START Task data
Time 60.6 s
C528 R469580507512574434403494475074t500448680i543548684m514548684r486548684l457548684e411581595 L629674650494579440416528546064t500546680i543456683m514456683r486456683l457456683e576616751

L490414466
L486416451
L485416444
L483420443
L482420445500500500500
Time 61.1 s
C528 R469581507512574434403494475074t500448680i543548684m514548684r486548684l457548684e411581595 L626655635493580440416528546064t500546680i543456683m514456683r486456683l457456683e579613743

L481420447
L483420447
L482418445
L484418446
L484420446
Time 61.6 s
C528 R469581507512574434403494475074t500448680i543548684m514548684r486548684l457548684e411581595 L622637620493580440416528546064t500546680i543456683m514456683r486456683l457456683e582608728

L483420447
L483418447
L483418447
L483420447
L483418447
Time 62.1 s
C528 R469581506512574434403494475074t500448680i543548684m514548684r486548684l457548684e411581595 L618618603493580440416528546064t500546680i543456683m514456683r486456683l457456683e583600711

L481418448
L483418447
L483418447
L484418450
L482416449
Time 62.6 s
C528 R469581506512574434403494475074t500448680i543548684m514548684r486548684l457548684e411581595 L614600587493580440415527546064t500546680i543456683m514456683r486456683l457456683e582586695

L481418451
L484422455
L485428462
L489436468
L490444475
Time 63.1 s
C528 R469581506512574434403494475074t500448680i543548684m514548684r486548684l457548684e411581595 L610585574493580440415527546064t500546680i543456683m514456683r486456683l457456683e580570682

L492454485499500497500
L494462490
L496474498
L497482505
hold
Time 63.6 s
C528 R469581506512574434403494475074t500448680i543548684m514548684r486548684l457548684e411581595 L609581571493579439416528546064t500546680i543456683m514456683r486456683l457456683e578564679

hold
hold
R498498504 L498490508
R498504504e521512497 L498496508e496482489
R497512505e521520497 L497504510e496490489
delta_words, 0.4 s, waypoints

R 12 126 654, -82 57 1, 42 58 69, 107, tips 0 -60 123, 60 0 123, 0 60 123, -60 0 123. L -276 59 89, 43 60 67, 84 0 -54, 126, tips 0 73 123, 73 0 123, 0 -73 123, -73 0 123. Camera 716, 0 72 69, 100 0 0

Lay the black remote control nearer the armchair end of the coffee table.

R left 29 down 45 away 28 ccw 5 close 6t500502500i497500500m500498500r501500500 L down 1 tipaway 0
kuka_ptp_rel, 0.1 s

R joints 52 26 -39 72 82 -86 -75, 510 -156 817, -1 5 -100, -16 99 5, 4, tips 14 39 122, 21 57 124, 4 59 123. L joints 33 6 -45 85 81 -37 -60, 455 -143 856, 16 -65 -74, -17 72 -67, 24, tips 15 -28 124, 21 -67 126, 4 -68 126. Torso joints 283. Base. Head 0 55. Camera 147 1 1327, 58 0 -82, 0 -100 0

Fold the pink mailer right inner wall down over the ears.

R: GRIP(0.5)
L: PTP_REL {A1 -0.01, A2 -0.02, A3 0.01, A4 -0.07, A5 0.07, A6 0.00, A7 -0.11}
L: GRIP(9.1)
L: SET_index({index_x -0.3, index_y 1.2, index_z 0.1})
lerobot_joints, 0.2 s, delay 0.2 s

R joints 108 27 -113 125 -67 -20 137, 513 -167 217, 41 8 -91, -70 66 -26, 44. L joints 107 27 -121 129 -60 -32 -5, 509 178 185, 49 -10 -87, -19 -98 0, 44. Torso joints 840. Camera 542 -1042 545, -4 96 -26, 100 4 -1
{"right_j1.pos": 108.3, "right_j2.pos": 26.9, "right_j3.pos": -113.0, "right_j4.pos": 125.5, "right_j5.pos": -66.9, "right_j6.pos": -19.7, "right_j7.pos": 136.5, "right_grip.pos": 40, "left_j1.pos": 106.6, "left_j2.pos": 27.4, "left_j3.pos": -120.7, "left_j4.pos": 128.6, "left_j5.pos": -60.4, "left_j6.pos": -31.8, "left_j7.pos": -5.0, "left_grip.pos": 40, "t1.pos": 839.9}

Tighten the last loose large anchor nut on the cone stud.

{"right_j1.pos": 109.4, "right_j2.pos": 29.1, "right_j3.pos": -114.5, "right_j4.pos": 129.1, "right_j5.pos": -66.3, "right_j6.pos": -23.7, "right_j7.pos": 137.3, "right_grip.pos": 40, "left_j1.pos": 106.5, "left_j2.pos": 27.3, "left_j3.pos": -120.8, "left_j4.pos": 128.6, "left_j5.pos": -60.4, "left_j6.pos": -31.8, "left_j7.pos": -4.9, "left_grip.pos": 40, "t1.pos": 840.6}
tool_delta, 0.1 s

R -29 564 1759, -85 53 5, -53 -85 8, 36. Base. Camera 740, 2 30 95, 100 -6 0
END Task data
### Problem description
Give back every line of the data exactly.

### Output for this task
Time 60.6 s
C528 R469580507512574434403494475074t500448680i543548684m514548684r486548684l457548684e411581595 L629674650494579440416528546064t500546680i543456683m514456683r486456683l457456683e576616751

L490414466
L486416451
L485416444
L483420443
L482420445500500500500
Time 61.1 s
C528 R469581507512574434403494475074t500448680i543548684m514548684r486548684l457548684e411581595 L626655635493580440416528546064t500546680i543456683m514456683r486456683l457456683e579613743

L481420447
L483420447
L482418445
L484418446
L484420446
Time 61.6 s
C528 R469581507512574434403494475074t500448680i543548684m514548684r486548684l457548684e411581595 L622637620493580440416528546064t500546680i543456683m514456683r486456683l457456683e582608728

L483420447
L483418447
L483418447
L483420447
L483418447
Time 62.1 s
C528 R469581506512574434403494475074t500448680i543548684m514548684r486548684l457548684e411581595 L618618603493580440416528546064t500546680i543456683m514456683r486456683l457456683e583600711

L481418448
L483418447
L483418447
L484418450
L482416449
Time 62.6 s
C528 R469581506512574434403494475074t500448680i543548684m514548684r486548684l457548684e411581595 L614600587493580440415527546064t500546680i543456683m514456683r486456683l457456683e582586695

L481418451
L484422455
L485428462
L489436468
L490444475
Time 63.1 s
C528 R469581506512574434403494475074t500448680i543548684m514548684r486548684l457548684e411581595 L610585574493580440415527546064t500546680i543456683m514456683r486456683l457456683e580570682

L492454485499500497500
L494462490
L496474498
L497482505
hold
Time 63.6 s
C528 R469581506512574434403494475074t500448680i543548684m514548684r486548684l457548684e411581595 L609581571493579439416528546064t500546680i543456683m514456683r486456683l457456683e578564679

hold
hold
R498498504 L498490508
R498504504e521512497 L498496508e496482489
R497512505e521520497 L497504510e496490489
delta_words, 0.4 s, waypoints

R 12 126 654, -82 57 1, 42 58 69, 107, tips 0 -60 123, 60 0 123, 0 60 123, -60 0 123. L -276 59 89, 43 60 67, 84 0 -54, 126, tips 0 73 123, 73 0 123, 0 -73 123, -73 0 123. Camera 716, 0 72 69, 100 0 0

Lay the black remote control nearer the armchair end of the coffee table.

R left 29 down 45 away 28 ccw 5 close 6t500502500i497500500m500498500r501500500 L down 1 tipaway 0
kuka_ptp_rel, 0.1 s

R joints 52 26 -39 72 82 -86 -75, 510 -156 817, -1 5 -100, -16 99 5, 4, tips 14 39 122, 21 57 124, 4 59 123. L joints 33 6 -45 85 81 -37 -60, 455 -143 856, 16 -65 -74, -17 72 -67, 24, tips 15 -28 124, 21 -67 126, 4 -68 126. Torso joints 283. Base. Head 0 55. Camera 147 1 1327, 58 0 -82, 0 -100 0

Fold the pink mailer right inner wall down over the ears.

R: GRIP(0.5)
L: PTP_REL {A1 -0.01, A2 -0.02, A3 0.01, A4 -0.07, A5 0.07, A6 0.00, A7 -0.11}
L: GRIP(9.1)
L: SET_index({index_x -0.3, index_y 1.2, index_z 0.1})
lerobot_joints, 0.2 s, delay 0.2 s

R joints 108 27 -113 125 -67 -20 137, 513 -167 217, 41 8 -91, -70 66 -26, 44. L joints 107 27 -121 129 -60 -32 -5, 509 178 185, 49 -10 -87, -19 -98 0, 44. Torso joints 840. Camera 542 -1042 545, -4 96 -26, 100 4 -1
{"right_j1.pos": 108.3, "right_j2.pos": 26.9, "right_j3.pos": -113.0, "right_j4.pos": 125.5, "right_j5.pos": -66.9, "right_j6.pos": -19.7, "right_j7.pos": 136.5, "right_grip.pos": 40, "left_j1.pos": 106.6, "left_j2.pos": 27.4, "left_j3.pos": -120.7, "left_j4.pos": 128.6, "left_j5.pos": -60.4, "left_j6.pos": -31.8, "left_j7.pos": -5.0, "left_grip.pos": 40, "t1.pos": 839.9}

Tighten the last loose large anchor nut on the cone stud.

{"right_j1.pos": 109.4, "right_j2.pos": 29.1, "right_j3.pos": -114.5, "right_j4.pos": 129.1, "right_j5.pos": -66.3, "right_j6.pos": -23.7, "right_j7.pos": 137.3, "right_grip.pos": 40, "left_j1.pos": 106.5, "left_j2.pos": 27.3, "left_j3.pos": -120.8, "left_j4.pos": 128.6, "left_j5.pos": -60.4, "left_j6.pos": -31.8, "left_j7.pos": -4.9, "left_grip.pos": 40, "t1.pos": 840.6}
tool_delta, 0.1 s

R -29 564 1759, -85 53 5, -53 -85 8, 36. Base. Camera 740, 2 30 95, 100 -6 0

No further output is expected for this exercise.